CS203A Course Project : A Tomasulo Algorithm Simulation Sketch
Hand out date: Nov 4, 2004
Due date: Dec 14-15, 2004
In this project, you will need to implement the Tomasulo algorithm for an out-of-order
execution pipeline architecture. It is preferred
that you write this project in C or C++. You should find one or two partner(s) to form a group
of two or three. Please document your source code as you develop it. On the due day, you will
demonstrate your project to me on a linux machine such as eon.cs.ucr.edu.
You will implement the following 4 stages: IF, Issue, Execute, and
Writeback. The tasks performed in each stage were explained in class. You can refer to the
detailed actions taken for bookkeeping from the textbook (Figure 3.5 on page 193). Those
will help you greatly in coding the dynamic scheduler.
You will implement only the FP pipeline. We will consider the following FUs:
- FP adder which can perform both FP add and FP sub; pipelined
- FP multiplier which performs FP multiplication; pipelined
- FP divider which performs FP division; not pipelined
- load unit; pipelined
- store unit; pipelined
- 32 general-purpose integer registers and 32 general-purpose
floating-point registers; infinite number of ports for each register file.
The hardware configuration should be fully parameterizable, i.e., the number of reservation
stations for each FU, and the number of execution cycles for each FU should all be the inputs
to your simulator.
You will need to simulate a "memory" which could be as simple as a data array. I'll leave
the implementation details to you as long as you have your own way of initializing the
memory and printing it out finally. During the demo, I will let you initialize your own memory
at the addresses and values I defined. Your simulator should be able to read and write to your own
memory correctly.
- Instructions
Data Transfer Instructions
| ld Fa, offset(Ra) | load a single precision floating point value to Fa |
| sd Fa, offset(Ra) | store a single precision floating point value to memory |
Control Transfer Instructions
| beq Rs, Rt, offset | if Rs==Rt then branch to PC+offset |
| bne Rs, Rt, offset | if Rs<>Rt then branch to PC+offset |
ALU Instructions
| add Rd, Rs, Rt | Rd = Rs+Rt |
| add.d Fd, Fs, Ft | Fd = Fs+Ft |
| addi Rt, Rs, immediate | Rt=Rs+immediate |
| sub Rd, Rs, Rt | Rd = Rs-Rt |
| sub.d Fd, Fs, Ft | Fd = Fs-Ft |
| mult.d Fd, Fs, Ft | Fd = Fs*Ft, assuming that Fd is enough to hold the result |
| div.d Fd, Fs, Ft | Fd = Fs/Ft |
Assume that each integer instruction takes only one cycle to finish (just as what we
discussed in class) and integer instructions do not contend resources with FP instructions.

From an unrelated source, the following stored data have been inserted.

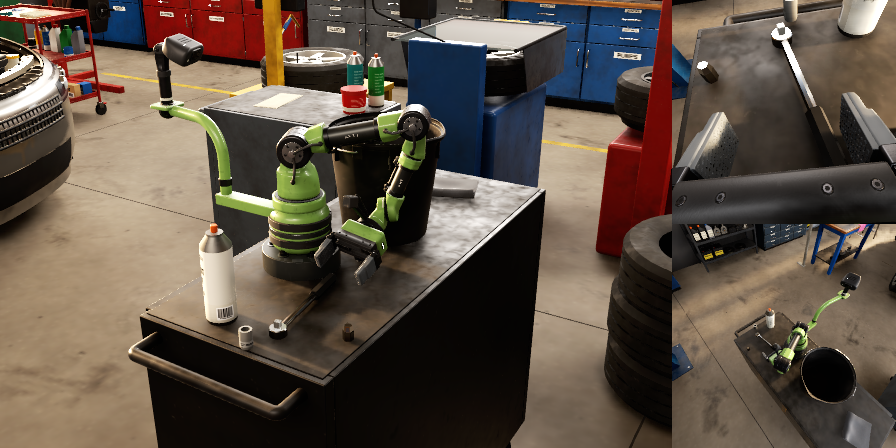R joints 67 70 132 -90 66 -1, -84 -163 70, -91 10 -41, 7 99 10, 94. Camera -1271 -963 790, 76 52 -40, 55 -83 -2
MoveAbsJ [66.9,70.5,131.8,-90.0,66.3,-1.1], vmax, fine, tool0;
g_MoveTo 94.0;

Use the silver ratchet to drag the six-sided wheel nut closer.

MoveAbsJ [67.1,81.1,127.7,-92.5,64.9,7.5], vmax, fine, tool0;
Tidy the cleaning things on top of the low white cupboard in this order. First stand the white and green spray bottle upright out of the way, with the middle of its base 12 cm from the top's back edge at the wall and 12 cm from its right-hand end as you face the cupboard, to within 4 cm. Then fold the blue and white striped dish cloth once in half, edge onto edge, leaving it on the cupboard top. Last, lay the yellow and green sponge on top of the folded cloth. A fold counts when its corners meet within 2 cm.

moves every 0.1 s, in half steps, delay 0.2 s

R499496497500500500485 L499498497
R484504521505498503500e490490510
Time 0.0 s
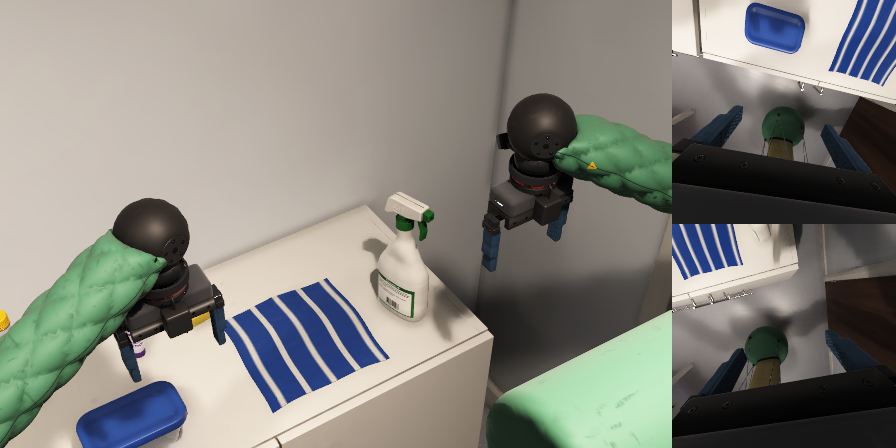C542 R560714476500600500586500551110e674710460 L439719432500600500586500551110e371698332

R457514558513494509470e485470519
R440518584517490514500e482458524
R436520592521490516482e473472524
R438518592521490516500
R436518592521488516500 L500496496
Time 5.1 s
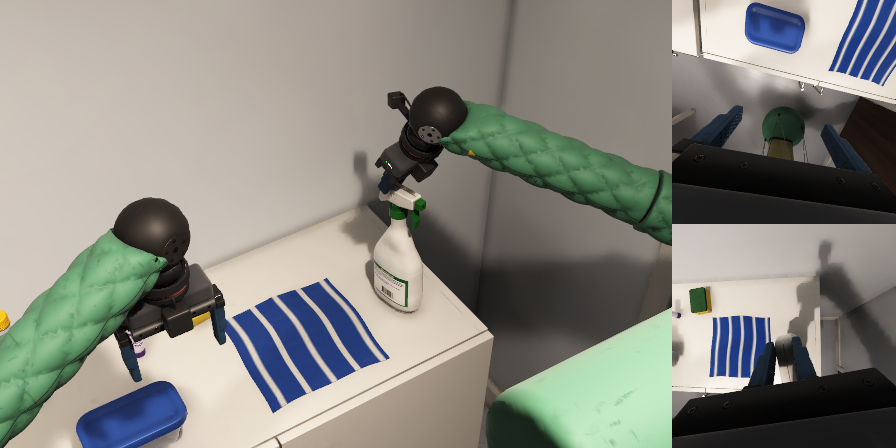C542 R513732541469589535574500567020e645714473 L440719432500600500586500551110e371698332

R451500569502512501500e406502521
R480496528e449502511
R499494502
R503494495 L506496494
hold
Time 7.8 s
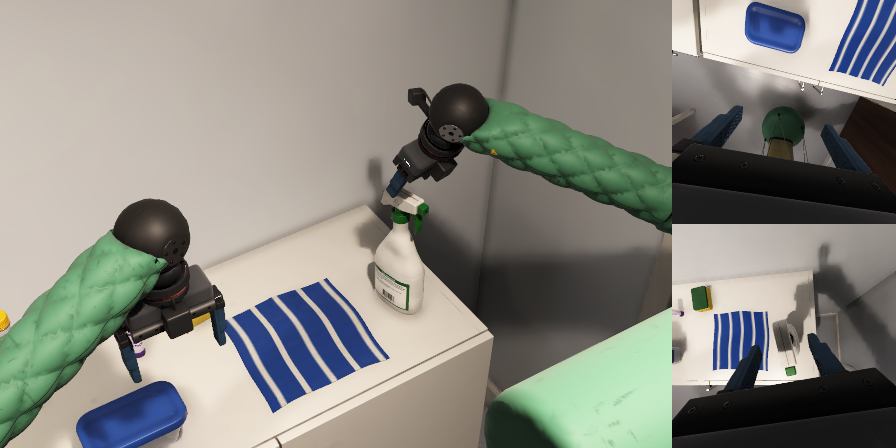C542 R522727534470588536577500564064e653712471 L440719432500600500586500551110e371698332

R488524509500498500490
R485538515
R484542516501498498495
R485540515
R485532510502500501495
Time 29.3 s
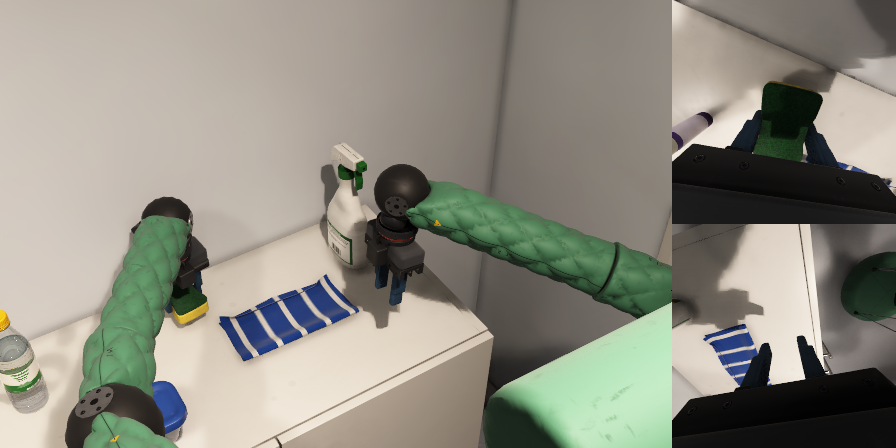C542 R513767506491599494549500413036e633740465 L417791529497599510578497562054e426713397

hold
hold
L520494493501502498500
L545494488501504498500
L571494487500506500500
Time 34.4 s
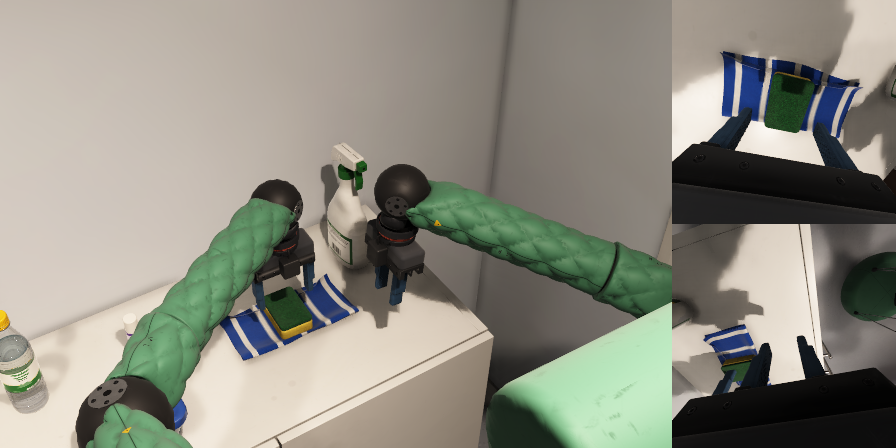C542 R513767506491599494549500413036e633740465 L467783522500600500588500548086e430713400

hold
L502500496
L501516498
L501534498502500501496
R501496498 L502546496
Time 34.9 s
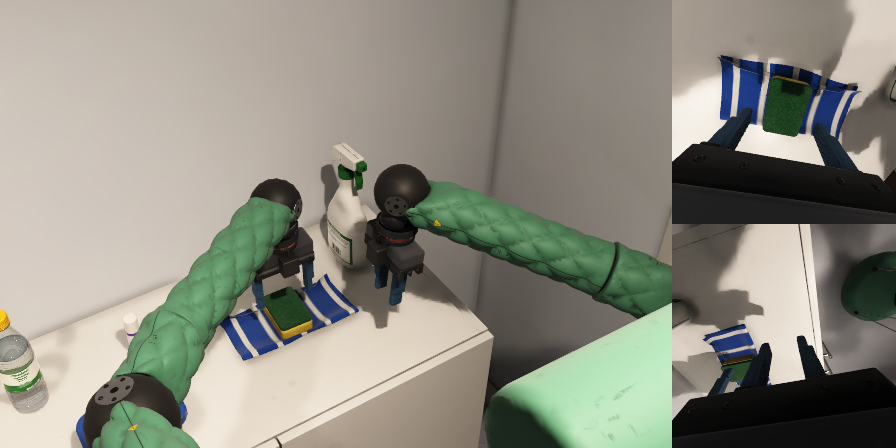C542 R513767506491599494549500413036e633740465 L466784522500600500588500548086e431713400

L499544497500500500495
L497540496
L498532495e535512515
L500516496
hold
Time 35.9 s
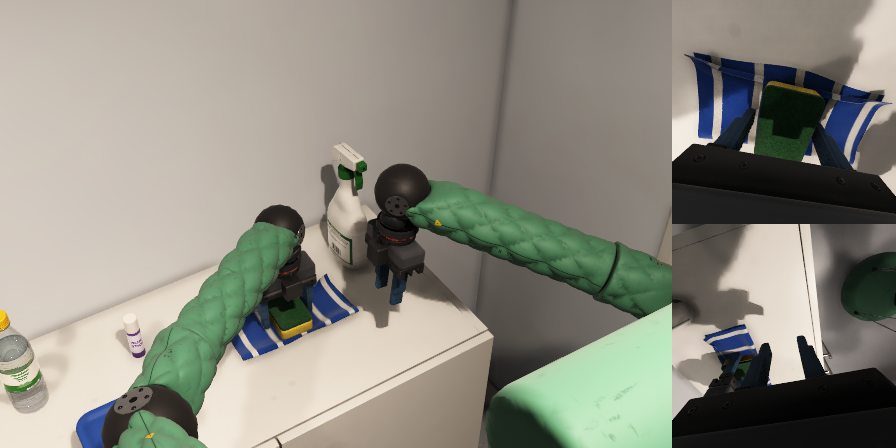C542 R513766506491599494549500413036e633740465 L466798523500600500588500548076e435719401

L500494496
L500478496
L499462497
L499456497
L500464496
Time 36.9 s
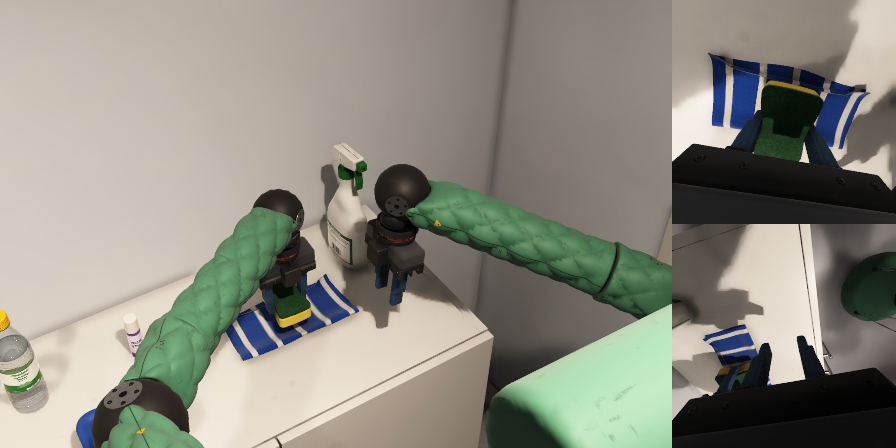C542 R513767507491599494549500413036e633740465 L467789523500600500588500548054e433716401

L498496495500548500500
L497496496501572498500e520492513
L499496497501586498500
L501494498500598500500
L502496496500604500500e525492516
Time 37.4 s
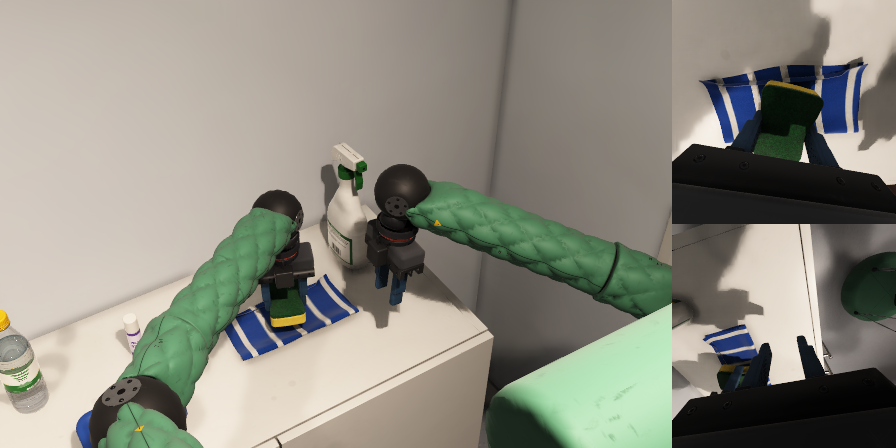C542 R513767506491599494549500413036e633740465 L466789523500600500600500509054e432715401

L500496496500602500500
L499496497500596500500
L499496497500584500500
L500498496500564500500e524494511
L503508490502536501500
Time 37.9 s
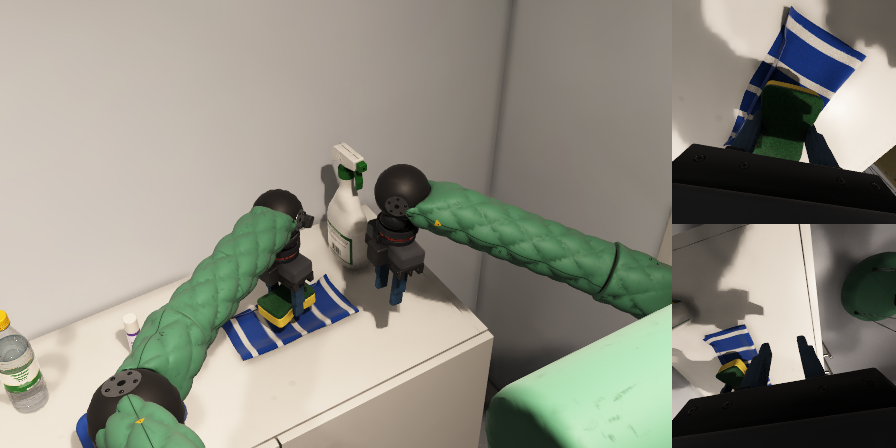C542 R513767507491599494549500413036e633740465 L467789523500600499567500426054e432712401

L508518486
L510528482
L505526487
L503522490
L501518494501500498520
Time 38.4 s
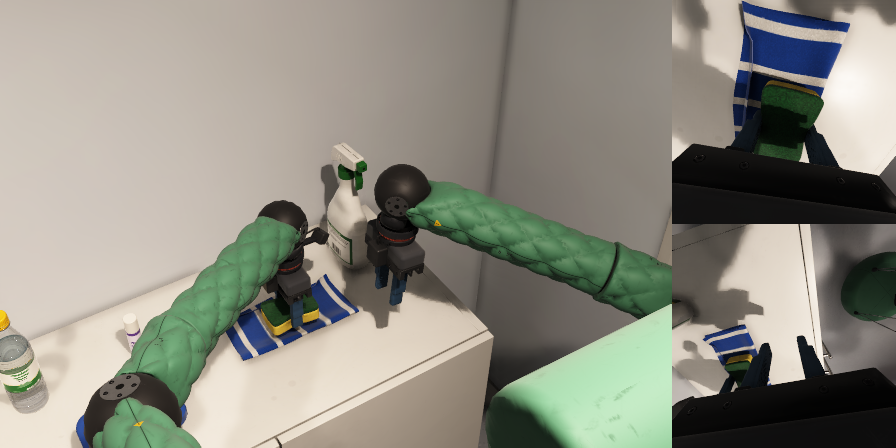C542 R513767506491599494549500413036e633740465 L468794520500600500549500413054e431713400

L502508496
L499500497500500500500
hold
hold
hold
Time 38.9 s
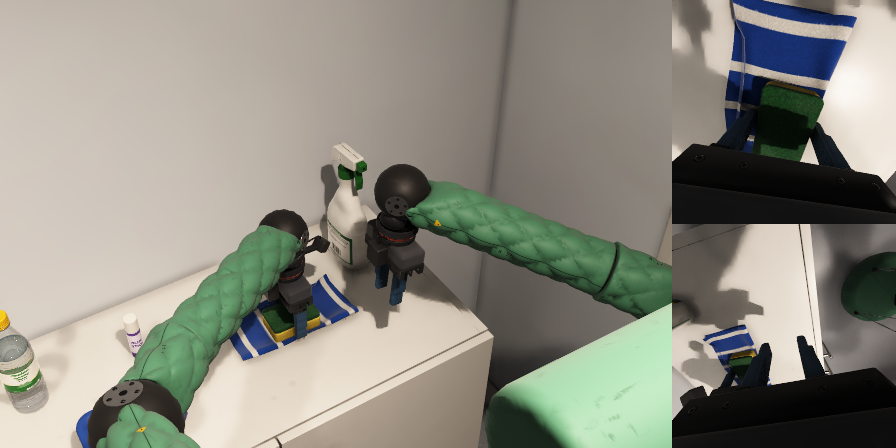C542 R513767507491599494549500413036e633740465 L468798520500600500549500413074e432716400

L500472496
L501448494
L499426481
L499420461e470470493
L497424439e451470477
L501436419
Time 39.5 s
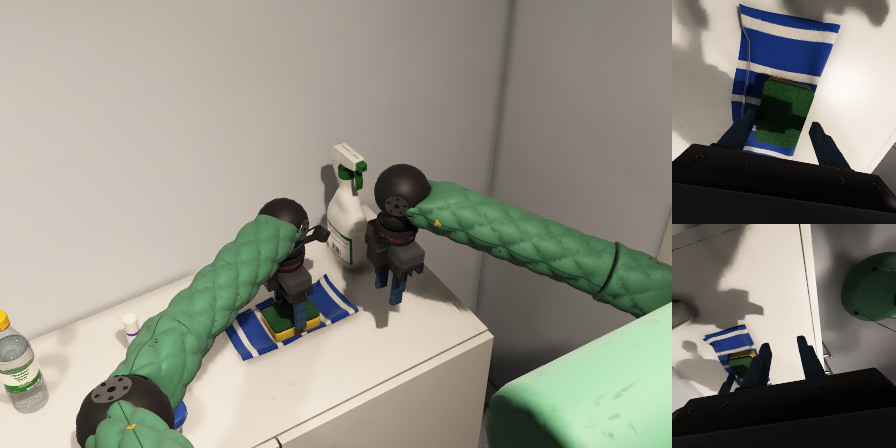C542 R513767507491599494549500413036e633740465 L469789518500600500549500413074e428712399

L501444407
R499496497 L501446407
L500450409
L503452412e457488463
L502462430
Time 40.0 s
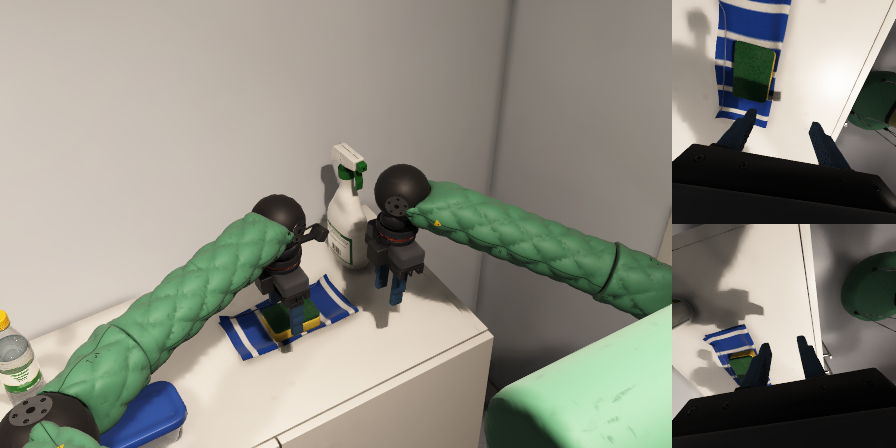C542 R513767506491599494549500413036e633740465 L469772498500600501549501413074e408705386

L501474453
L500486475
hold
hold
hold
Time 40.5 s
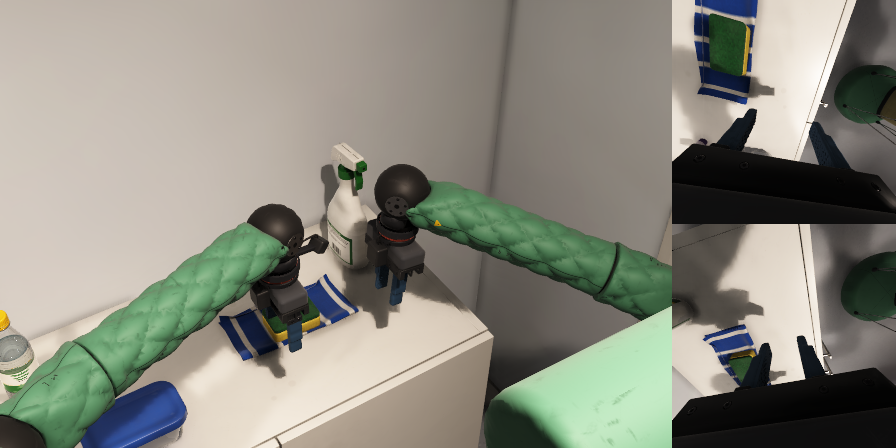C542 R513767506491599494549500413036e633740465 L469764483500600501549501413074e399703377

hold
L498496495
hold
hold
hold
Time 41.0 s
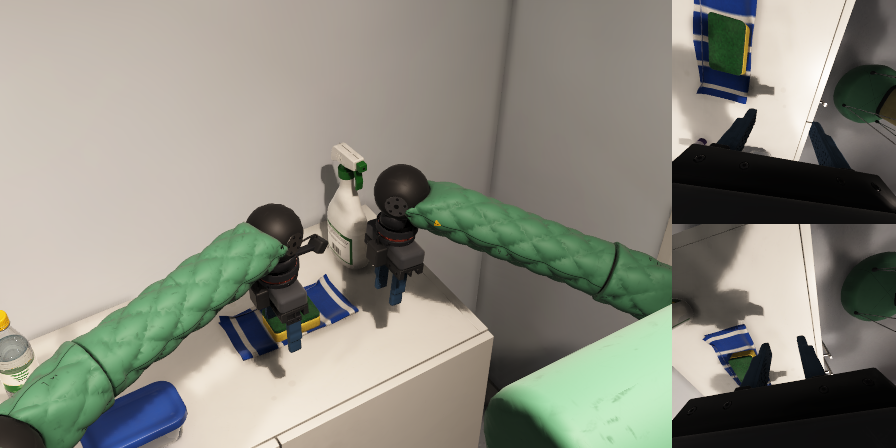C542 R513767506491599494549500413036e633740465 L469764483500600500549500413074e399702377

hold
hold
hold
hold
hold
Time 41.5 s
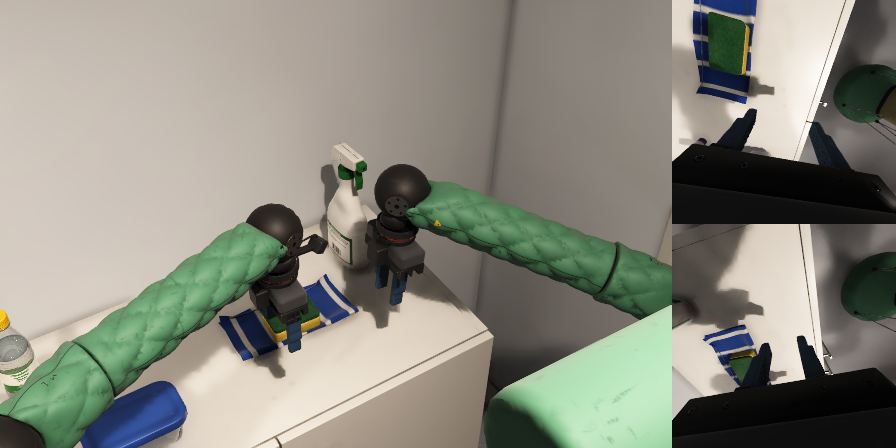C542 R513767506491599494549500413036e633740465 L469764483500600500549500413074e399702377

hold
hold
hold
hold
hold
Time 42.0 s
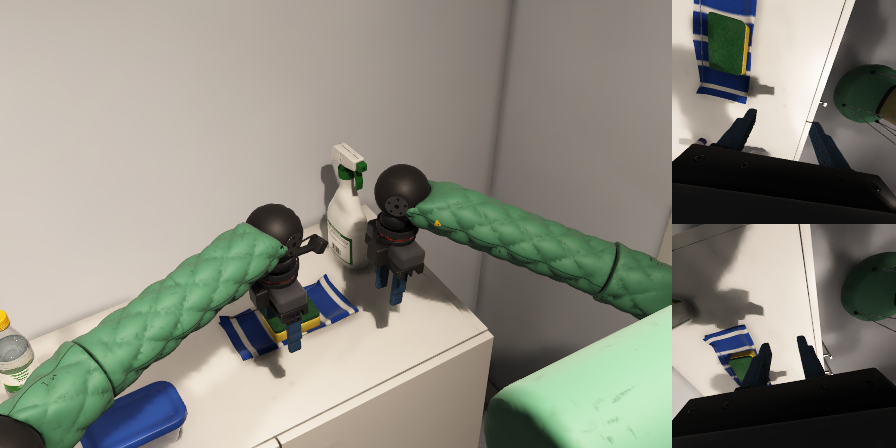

The input to your simulator is a text file containing assembly instructions specified in
the above format. Read the input file and proceed your simulation with reading the file
line by line as if you are fetching binary instructions from an instruction memory.
The ID stage is also simplified to parsing the assembly instruction as opposed to decoding the binary.
Other inputs are: FU execution cycles as well as their allocated reservation station numbers.
I will leave it to you on how to define the input format.
The output from your program should contain messages about
the final instruction status table including the cycle information
in each stage. It is possible that during the demo, I ask you to print out
the status of the reservation status table and register result status table
at any cycle.
The program execution results should be reflected in the integer register
file, floating point register file, and the memory. You should provide clear
output information of those.
- Tips:
- Write your own test code. Come up with the solutions by going through
the algorithm cycle by cycle. Before you start coding, you should first
understand fully how the algorithm works. Developing your own test cases helps a lot.
- Start from small sample code, one instruction at a time.
If a single instruction doesn't work, neither does a sequence of code.
- Vary the input parameters during debugging. For example, change the
number of reservation numbers and the FU execution latencies, and see how your
program reacts.
- Write a powerful print_stat() that can generate pretty on-screen
display of the reservation station status, instruction status, and the
register result status on every cycle. This can be of great help in debugging.
- Also design a clear output display for registers and memory contents.
This can help improve my impression on your code quality.
- Divide the work among the group members. When you can distribute the load
in a team efficiently, you can improve your time management and the quality of your project.
- Make plans ahead of time. Conquer the project step by step. For example, instruction parsing,
input interface, and output display can all be done first and separately. Leave at least one
week for final testing and debugging. Don't wait till last minute.